Department of Computer Science, Western Michigan University, Kalamazoo, MI 49008, USA.
Faculty Engineering and Technology, Multimedia University, Melaka 75450, Malaysia.
Sensors (Basel). 2023 Feb 27;23(5):2640. doi: 10.3390/s23052640.
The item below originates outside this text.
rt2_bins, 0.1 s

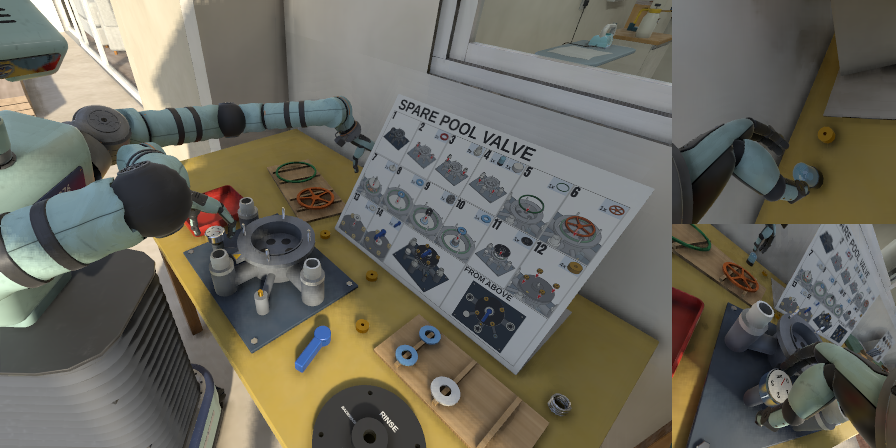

As a fundamental but difficult topic in computer vision, 3D object segmentation has various applications in medical image analysis, autonomous vehicles, robotics, virtual reality, lithium battery image analysis, etc. In the past, 3D segmentation was performed using hand-made features and design techniques, but these techniques could not generalize to vast amounts of data or reach acceptable accuracy. Deep learning techniques have lately emerged as the preferred method for 3D segmentation jobs as a result of their extraordinary performance in 2D computer vision. Our proposed method used a CNN-based architecture called 3D UNET, which is inspired by the famous 2D UNET that has been used to segment volumetric image data. To see the internal changes of composite materials, for instance, in a lithium battery image, it is necessary to see the flow of different materials and follow the directions analyzing the inside properties. In this paper, a combination of 3D UNET and VGG19 has been used to conduct a multiclass segmentation of publicly available sandstone datasets to analyze their microstructures using image data based on four different objects in the samples of volumetric data. In our image sample, there are a total of 448 2D images, which are then aggregated as one 3D volume to examine the 3D volumetric data. The solution involves the segmentation of each object in the volume data and further analysis of each object to find its average size, area percentage, total area, etc. The open-source image processing package IMAGEJ is used for further analysis of individual particles. In this study, it was demonstrated that convolutional neural networks can be trained to recognize sandstone microstructure traits with an accuracy of 96.78% and an IOU of 91.12%. According to our knowledge, many prior works have applied 3D UNET for segmentation, but very few papers extend it further to show the details of particles in the sample. The proposed solution offers a computational insight for real-time implementation and is discovered to be superior to the current state-of-the-art methods. The result has importance for the creation of an approximately similar model for the microstructural analysis of volumetric data.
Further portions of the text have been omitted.